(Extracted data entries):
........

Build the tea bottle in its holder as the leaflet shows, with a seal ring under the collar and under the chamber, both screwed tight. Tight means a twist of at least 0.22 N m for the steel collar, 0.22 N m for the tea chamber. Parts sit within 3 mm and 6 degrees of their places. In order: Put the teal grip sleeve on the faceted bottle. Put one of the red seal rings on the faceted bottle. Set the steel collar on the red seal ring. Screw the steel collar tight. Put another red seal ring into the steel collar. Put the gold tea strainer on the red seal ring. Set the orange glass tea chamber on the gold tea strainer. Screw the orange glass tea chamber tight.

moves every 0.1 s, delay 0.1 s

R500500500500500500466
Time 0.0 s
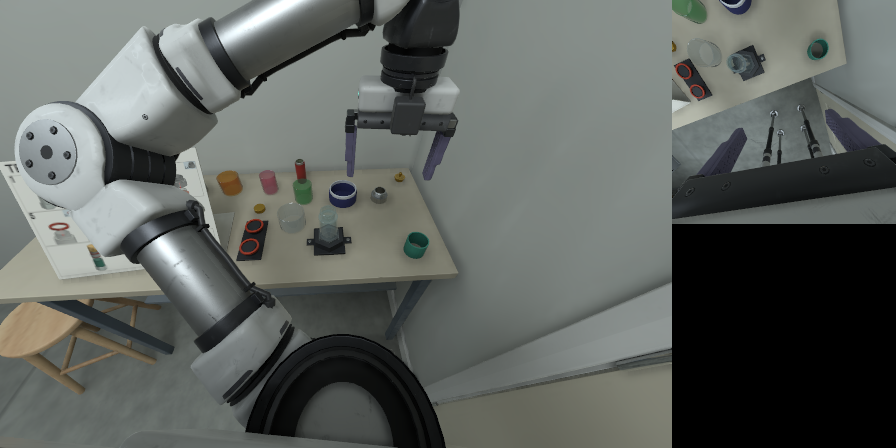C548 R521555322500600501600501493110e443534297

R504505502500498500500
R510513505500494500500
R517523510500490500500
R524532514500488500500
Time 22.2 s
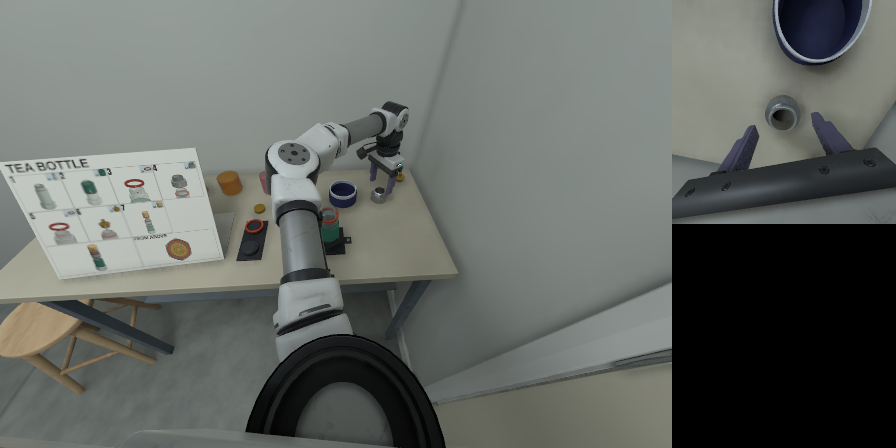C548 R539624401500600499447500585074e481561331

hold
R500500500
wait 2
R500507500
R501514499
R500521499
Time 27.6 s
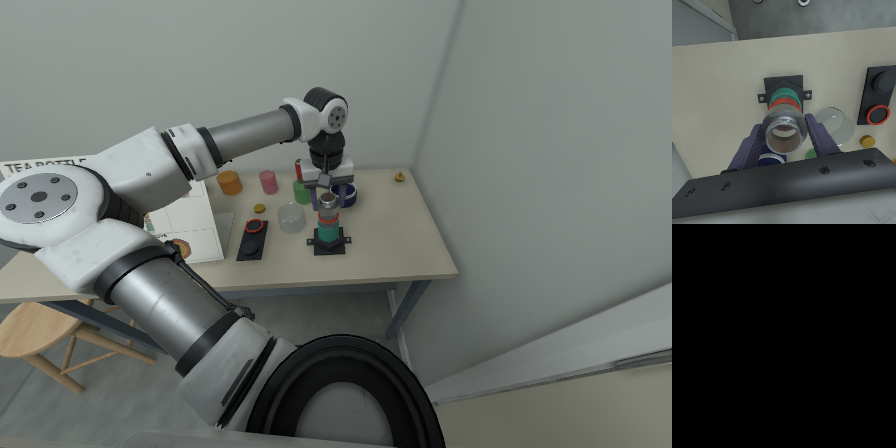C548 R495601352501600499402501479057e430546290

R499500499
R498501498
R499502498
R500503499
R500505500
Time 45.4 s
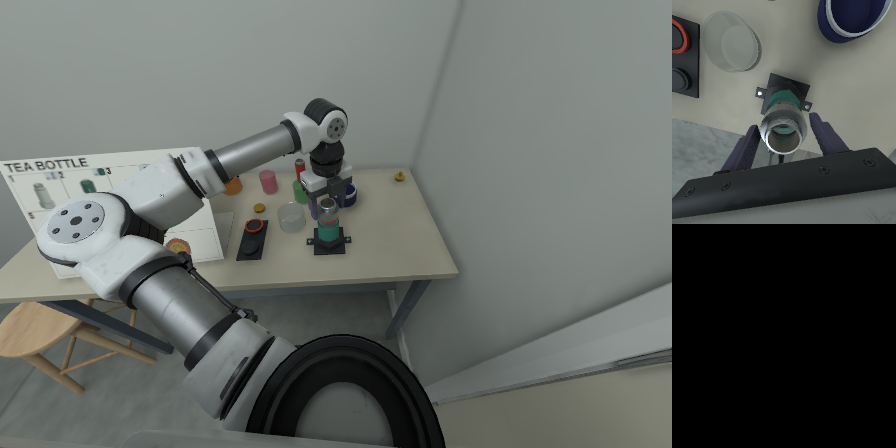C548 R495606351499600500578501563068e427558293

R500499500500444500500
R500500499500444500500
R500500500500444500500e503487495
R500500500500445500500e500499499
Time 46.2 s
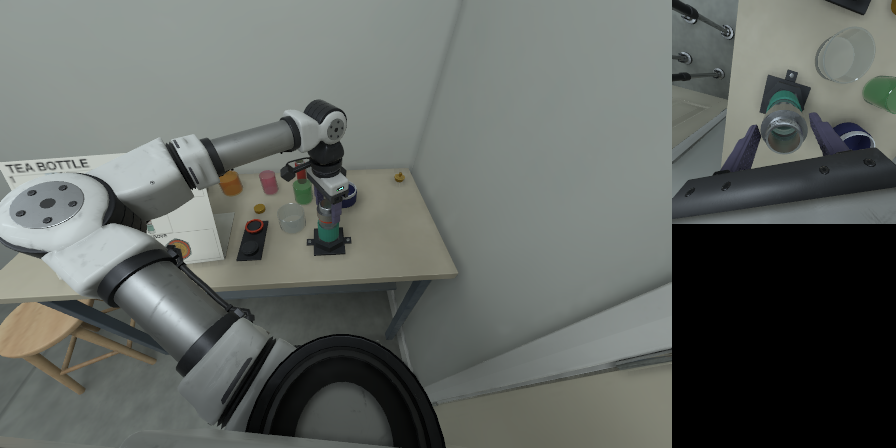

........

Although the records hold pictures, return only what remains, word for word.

Build the tea bottle in its holder as the leaflet shows, with a seal ring under the collar and under the chamber, both screwed tight. Tight means a twist of at least 0.22 N m for the steel collar, 0.22 N m for the tea chamber. Parts sit within 3 mm and 6 degrees of their places. In order: Put the teal grip sleeve on the faceted bottle. Put one of the red seal rings on the faceted bottle. Set the steel collar on the red seal ring. Screw the steel collar tight. Put another red seal ring into the steel collar. Put the gold tea strainer on the red seal ring. Set the orange glass tea chamber on the gold tea strainer. Screw the orange glass tea chamber tight.

moves every 0.1 s, delay 0.1 s

R500500500500500500466
Time 0.0 s
C548 R521555322500600501600501493110e443534297

R504505502500498500500
R510513505500494500500
R517523510500490500500
R524532514500488500500
Time 22.2 s
C548 R539624401500600499447500585074e481561331

hold
R500500500
wait 2
R500507500
R501514499
R500521499
Time 27.6 s
C548 R495601352501600499402501479057e430546290

R499500499
R498501498
R499502498
R500503499
R500505500
Time 45.4 s
C548 R495606351499600500578501563068e427558293

R500499500500444500500
R500500499500444500500
R500500500500444500500e503487495
R500500500500445500500e500499499
Time 46.2 s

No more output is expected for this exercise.